Enfin, je suis convaincu que la force défensive que l’AI a choisi d’utiliser, à savoir un coup de feu, constituait une force raisonnable. Si l’agent avait des raisons de craindre que le plaignant était sur le point de lui tirer dessus, possibilité qu’il ne pouvait exclure pour les raisons susmentionnées, seule la puissance d’arrêt immédiate d’une arme à feu allait pouvoir le protéger.

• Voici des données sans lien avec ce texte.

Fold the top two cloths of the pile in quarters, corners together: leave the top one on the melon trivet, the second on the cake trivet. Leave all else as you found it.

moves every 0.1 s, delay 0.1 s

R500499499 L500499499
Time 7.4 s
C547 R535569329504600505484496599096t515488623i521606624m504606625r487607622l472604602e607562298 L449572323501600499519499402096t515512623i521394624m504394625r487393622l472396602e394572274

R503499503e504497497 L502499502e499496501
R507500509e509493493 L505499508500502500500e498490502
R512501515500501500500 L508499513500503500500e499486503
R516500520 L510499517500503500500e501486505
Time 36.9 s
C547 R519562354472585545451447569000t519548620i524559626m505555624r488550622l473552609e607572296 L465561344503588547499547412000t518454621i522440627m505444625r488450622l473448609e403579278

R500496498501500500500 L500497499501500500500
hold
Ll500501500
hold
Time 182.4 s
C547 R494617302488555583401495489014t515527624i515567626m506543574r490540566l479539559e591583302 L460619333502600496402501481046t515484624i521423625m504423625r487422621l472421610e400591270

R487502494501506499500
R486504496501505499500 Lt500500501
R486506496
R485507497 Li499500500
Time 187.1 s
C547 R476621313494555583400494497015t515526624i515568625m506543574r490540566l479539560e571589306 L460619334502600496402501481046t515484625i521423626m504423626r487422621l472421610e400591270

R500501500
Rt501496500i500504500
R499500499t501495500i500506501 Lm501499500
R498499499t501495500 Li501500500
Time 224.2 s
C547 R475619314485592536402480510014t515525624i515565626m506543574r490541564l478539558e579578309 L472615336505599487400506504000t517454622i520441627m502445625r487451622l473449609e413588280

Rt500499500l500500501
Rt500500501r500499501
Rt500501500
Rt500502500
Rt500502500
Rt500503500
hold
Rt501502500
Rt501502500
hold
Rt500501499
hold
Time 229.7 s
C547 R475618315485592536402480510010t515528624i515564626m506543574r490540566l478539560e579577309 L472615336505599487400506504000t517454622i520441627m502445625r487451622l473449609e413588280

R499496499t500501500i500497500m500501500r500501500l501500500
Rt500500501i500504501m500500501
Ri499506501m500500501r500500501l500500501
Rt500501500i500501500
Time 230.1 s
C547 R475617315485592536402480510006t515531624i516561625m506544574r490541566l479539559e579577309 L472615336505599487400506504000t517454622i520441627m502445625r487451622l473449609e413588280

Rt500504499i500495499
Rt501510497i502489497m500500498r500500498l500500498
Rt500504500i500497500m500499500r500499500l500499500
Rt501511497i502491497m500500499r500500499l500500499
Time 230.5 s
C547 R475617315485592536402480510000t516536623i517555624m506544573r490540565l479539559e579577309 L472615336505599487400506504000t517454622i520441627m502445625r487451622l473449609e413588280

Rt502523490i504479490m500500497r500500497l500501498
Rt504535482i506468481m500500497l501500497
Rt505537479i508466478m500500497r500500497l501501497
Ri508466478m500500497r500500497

Pour les raisons susmentionnées, il n’y a pas lieu de porter des accusations criminelles contre l’AI dans cette affaire. Le dossier est clos.

Date : 21 octobre 2025

Approuvé électroniquement par

Joseph Martino

Directeur

Unité des enquêtes spéciales

Notes

  • 1) Sauf indication contraire, les renseignements fournis dans cette section reflètent les renseignements fournis à l’UES au moment de la notification. Ils ne reflètent pas nécessairement les faits constatés par l’UES dans le cadre de son enquête. [Retour au texte]
  • 2) Les documents suivants contiennent des renseignements personnels délicats qui ne sont pas divulgués, comme le prévoit le paragraphe 34 (2) de la Loi de 2019 sur l’Unité des enquêtes spéciales. Les principaux éléments des documents sont résumés ci‑dessous. [Retour au texte]

Note:

La version originale anglaise signée du rapport fait autorité. En cas de divergence entre cette version et les versions anglaise ou française en ligne, la version originale anglaise signée du rapport l’emporte.